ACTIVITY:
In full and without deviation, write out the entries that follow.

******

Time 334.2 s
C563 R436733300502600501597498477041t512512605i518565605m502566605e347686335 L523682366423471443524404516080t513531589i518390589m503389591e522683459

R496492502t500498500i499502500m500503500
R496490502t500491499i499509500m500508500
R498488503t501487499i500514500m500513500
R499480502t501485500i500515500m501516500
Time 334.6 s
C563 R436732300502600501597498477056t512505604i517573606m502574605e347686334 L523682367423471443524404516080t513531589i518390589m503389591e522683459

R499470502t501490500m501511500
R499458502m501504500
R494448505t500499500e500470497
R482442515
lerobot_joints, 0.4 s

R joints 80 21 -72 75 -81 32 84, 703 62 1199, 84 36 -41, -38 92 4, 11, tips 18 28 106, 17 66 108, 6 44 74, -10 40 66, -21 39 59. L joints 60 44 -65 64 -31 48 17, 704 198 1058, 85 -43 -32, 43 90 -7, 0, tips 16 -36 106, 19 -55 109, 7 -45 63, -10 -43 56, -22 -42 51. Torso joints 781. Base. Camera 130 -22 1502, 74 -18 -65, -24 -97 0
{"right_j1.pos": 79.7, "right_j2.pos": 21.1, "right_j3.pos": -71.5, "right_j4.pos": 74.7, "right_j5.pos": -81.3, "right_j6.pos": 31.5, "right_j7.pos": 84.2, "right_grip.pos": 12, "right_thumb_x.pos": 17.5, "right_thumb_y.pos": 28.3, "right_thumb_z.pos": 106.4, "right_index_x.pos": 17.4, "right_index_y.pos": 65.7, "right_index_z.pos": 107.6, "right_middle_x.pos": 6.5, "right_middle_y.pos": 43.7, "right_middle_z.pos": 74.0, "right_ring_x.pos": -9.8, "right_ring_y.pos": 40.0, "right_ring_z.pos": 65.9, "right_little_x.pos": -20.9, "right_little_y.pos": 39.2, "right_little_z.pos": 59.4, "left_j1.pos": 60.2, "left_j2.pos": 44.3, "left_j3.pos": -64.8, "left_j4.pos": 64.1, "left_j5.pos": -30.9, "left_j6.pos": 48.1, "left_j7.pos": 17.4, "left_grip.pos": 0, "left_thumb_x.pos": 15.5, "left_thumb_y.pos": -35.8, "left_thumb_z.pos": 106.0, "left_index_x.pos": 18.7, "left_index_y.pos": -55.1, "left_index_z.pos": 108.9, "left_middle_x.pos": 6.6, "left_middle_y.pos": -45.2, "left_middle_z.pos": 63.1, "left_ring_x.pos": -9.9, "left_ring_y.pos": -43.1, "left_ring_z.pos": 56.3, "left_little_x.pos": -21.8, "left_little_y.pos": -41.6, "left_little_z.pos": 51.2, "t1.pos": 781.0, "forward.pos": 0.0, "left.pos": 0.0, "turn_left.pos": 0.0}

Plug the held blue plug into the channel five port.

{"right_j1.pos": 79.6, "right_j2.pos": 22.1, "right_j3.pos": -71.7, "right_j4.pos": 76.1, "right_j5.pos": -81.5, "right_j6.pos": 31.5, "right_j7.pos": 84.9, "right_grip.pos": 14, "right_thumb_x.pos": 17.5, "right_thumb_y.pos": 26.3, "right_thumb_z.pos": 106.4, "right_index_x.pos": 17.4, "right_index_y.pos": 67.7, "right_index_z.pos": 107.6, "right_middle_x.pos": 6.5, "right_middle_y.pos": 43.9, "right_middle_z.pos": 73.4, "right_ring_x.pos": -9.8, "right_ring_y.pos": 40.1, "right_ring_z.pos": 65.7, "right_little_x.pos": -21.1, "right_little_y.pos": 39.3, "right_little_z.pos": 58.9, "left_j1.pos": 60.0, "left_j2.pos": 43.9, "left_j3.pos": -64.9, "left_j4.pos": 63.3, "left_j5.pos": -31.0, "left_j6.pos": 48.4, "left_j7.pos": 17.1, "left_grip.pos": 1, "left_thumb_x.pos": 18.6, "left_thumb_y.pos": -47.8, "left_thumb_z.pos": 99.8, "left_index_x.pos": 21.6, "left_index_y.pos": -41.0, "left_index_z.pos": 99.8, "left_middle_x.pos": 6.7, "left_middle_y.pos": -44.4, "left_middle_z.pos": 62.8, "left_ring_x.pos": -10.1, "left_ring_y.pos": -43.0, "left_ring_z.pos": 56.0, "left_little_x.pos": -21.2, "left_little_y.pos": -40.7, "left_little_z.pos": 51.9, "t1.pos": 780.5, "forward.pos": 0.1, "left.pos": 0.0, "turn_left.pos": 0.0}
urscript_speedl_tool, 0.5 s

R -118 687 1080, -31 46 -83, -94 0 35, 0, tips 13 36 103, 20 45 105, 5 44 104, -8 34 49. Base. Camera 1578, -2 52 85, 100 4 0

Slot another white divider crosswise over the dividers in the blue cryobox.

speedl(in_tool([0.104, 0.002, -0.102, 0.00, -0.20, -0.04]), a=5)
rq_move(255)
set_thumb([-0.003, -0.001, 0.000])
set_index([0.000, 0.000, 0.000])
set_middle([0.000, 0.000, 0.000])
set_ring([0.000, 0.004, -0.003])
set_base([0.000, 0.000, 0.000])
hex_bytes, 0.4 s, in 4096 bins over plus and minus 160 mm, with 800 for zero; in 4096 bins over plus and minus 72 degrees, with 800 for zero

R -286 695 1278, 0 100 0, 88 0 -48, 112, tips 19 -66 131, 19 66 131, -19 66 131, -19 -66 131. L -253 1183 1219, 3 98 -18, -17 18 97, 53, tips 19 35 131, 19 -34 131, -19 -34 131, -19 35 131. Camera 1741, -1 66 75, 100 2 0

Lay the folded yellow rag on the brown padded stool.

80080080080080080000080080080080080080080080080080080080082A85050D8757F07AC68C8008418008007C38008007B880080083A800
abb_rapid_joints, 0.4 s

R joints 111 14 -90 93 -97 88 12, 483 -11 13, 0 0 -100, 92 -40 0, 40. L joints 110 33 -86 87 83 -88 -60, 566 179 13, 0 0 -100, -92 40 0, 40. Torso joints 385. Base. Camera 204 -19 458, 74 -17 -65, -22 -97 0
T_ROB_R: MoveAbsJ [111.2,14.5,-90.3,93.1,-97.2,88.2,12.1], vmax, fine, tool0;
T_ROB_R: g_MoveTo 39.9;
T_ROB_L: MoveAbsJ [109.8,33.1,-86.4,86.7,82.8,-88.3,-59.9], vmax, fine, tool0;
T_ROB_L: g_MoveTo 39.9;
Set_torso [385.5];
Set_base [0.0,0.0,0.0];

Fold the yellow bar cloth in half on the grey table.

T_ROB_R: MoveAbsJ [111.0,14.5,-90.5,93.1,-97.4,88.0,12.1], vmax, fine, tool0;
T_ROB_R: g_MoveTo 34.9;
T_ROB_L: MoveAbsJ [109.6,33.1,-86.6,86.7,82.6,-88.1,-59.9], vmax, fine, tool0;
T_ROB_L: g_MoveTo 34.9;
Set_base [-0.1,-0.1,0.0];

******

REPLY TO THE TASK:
Time 334.2 s
C563 R436733300502600501597498477041t512512605i518565605m502566605e347686335 L523682366423471443524404516080t513531589i518390589m503389591e522683459

R496492502t500498500i499502500m500503500
R496490502t500491499i499509500m500508500
R498488503t501487499i500514500m500513500
R499480502t501485500i500515500m501516500
Time 334.6 s
C563 R436732300502600501597498477056t512505604i517573606m502574605e347686334 L523682367423471443524404516080t513531589i518390589m503389591e522683459

R499470502t501490500m501511500
R499458502m501504500
R494448505t500499500e500470497
R482442515
lerobot_joints, 0.4 s

R joints 80 21 -72 75 -81 32 84, 703 62 1199, 84 36 -41, -38 92 4, 11, tips 18 28 106, 17 66 108, 6 44 74, -10 40 66, -21 39 59. L joints 60 44 -65 64 -31 48 17, 704 198 1058, 85 -43 -32, 43 90 -7, 0, tips 16 -36 106, 19 -55 109, 7 -45 63, -10 -43 56, -22 -42 51. Torso joints 781. Base. Camera 130 -22 1502, 74 -18 -65, -24 -97 0
{"right_j1.pos": 79.7, "right_j2.pos": 21.1, "right_j3.pos": -71.5, "right_j4.pos": 74.7, "right_j5.pos": -81.3, "right_j6.pos": 31.5, "right_j7.pos": 84.2, "right_grip.pos": 12, "right_thumb_x.pos": 17.5, "right_thumb_y.pos": 28.3, "right_thumb_z.pos": 106.4, "right_index_x.pos": 17.4, "right_index_y.pos": 65.7, "right_index_z.pos": 107.6, "right_middle_x.pos": 6.5, "right_middle_y.pos": 43.7, "right_middle_z.pos": 74.0, "right_ring_x.pos": -9.8, "right_ring_y.pos": 40.0, "right_ring_z.pos": 65.9, "right_little_x.pos": -20.9, "right_little_y.pos": 39.2, "right_little_z.pos": 59.4, "left_j1.pos": 60.2, "left_j2.pos": 44.3, "left_j3.pos": -64.8, "left_j4.pos": 64.1, "left_j5.pos": -30.9, "left_j6.pos": 48.1, "left_j7.pos": 17.4, "left_grip.pos": 0, "left_thumb_x.pos": 15.5, "left_thumb_y.pos": -35.8, "left_thumb_z.pos": 106.0, "left_index_x.pos": 18.7, "left_index_y.pos": -55.1, "left_index_z.pos": 108.9, "left_middle_x.pos": 6.6, "left_middle_y.pos": -45.2, "left_middle_z.pos": 63.1, "left_ring_x.pos": -9.9, "left_ring_y.pos": -43.1, "left_ring_z.pos": 56.3, "left_little_x.pos": -21.8, "left_little_y.pos": -41.6, "left_little_z.pos": 51.2, "t1.pos": 781.0, "forward.pos": 0.0, "left.pos": 0.0, "turn_left.pos": 0.0}

Plug the held blue plug into the channel five port.

{"right_j1.pos": 79.6, "right_j2.pos": 22.1, "right_j3.pos": -71.7, "right_j4.pos": 76.1, "right_j5.pos": -81.5, "right_j6.pos": 31.5, "right_j7.pos": 84.9, "right_grip.pos": 14, "right_thumb_x.pos": 17.5, "right_thumb_y.pos": 26.3, "right_thumb_z.pos": 106.4, "right_index_x.pos": 17.4, "right_index_y.pos": 67.7, "right_index_z.pos": 107.6, "right_middle_x.pos": 6.5, "right_middle_y.pos": 43.9, "right_middle_z.pos": 73.4, "right_ring_x.pos": -9.8, "right_ring_y.pos": 40.1, "right_ring_z.pos": 65.7, "right_little_x.pos": -21.1, "right_little_y.pos": 39.3, "right_little_z.pos": 58.9, "left_j1.pos": 60.0, "left_j2.pos": 43.9, "left_j3.pos": -64.9, "left_j4.pos": 63.3, "left_j5.pos": -31.0, "left_j6.pos": 48.4, "left_j7.pos": 17.1, "left_grip.pos": 1, "left_thumb_x.pos": 18.6, "left_thumb_y.pos": -47.8, "left_thumb_z.pos": 99.8, "left_index_x.pos": 21.6, "left_index_y.pos": -41.0, "left_index_z.pos": 99.8, "left_middle_x.pos": 6.7, "left_middle_y.pos": -44.4, "left_middle_z.pos": 62.8, "left_ring_x.pos": -10.1, "left_ring_y.pos": -43.0, "left_ring_z.pos": 56.0, "left_little_x.pos": -21.2, "left_little_y.pos": -40.7, "left_little_z.pos": 51.9, "t1.pos": 780.5, "forward.pos": 0.1, "left.pos": 0.0, "turn_left.pos": 0.0}
urscript_speedl_tool, 0.5 s

R -118 687 1080, -31 46 -83, -94 0 35, 0, tips 13 36 103, 20 45 105, 5 44 104, -8 34 49. Base. Camera 1578, -2 52 85, 100 4 0

Slot another white divider crosswise over the dividers in the blue cryobox.

speedl(in_tool([0.104, 0.002, -0.102, 0.00, -0.20, -0.04]), a=5)
rq_move(255)
set_thumb([-0.003, -0.001, 0.000])
set_index([0.000, 0.000, 0.000])
set_middle([0.000, 0.000, 0.000])
set_ring([0.000, 0.004, -0.003])
set_base([0.000, 0.000, 0.000])
hex_bytes, 0.4 s, in 4096 bins over plus and minus 160 mm, with 800 for zero; in 4096 bins over plus and minus 72 degrees, with 800 for zero

R -286 695 1278, 0 100 0, 88 0 -48, 112, tips 19 -66 131, 19 66 131, -19 66 131, -19 -66 131. L -253 1183 1219, 3 98 -18, -17 18 97, 53, tips 19 35 131, 19 -34 131, -19 -34 131, -19 35 131. Camera 1741, -1 66 75, 100 2 0

Lay the folded yellow rag on the brown padded stool.

80080080080080080000080080080080080080080080080080080080082A85050D8757F07AC68C8008418008007C38008007B880080083A800
abb_rapid_joints, 0.4 s

R joints 111 14 -90 93 -97 88 12, 483 -11 13, 0 0 -100, 92 -40 0, 40. L joints 110 33 -86 87 83 -88 -60, 566 179 13, 0 0 -100, -92 40 0, 40. Torso joints 385. Base. Camera 204 -19 458, 74 -17 -65, -22 -97 0
T_ROB_R: MoveAbsJ [111.2,14.5,-90.3,93.1,-97.2,88.2,12.1], vmax, fine, tool0;
T_ROB_R: g_MoveTo 39.9;
T_ROB_L: MoveAbsJ [109.8,33.1,-86.4,86.7,82.8,-88.3,-59.9], vmax, fine, tool0;
T_ROB_L: g_MoveTo 39.9;
Set_torso [385.5];
Set_base [0.0,0.0,0.0];

Fold the yellow bar cloth in half on the grey table.

T_ROB_R: MoveAbsJ [111.0,14.5,-90.5,93.1,-97.4,88.0,12.1], vmax, fine, tool0;
T_ROB_R: g_MoveTo 34.9;
T_ROB_L: MoveAbsJ [109.6,33.1,-86.6,86.7,82.6,-88.1,-59.9], vmax, fine, tool0;
T_ROB_L: g_MoveTo 34.9;
Set_base [-0.1,-0.1,0.0];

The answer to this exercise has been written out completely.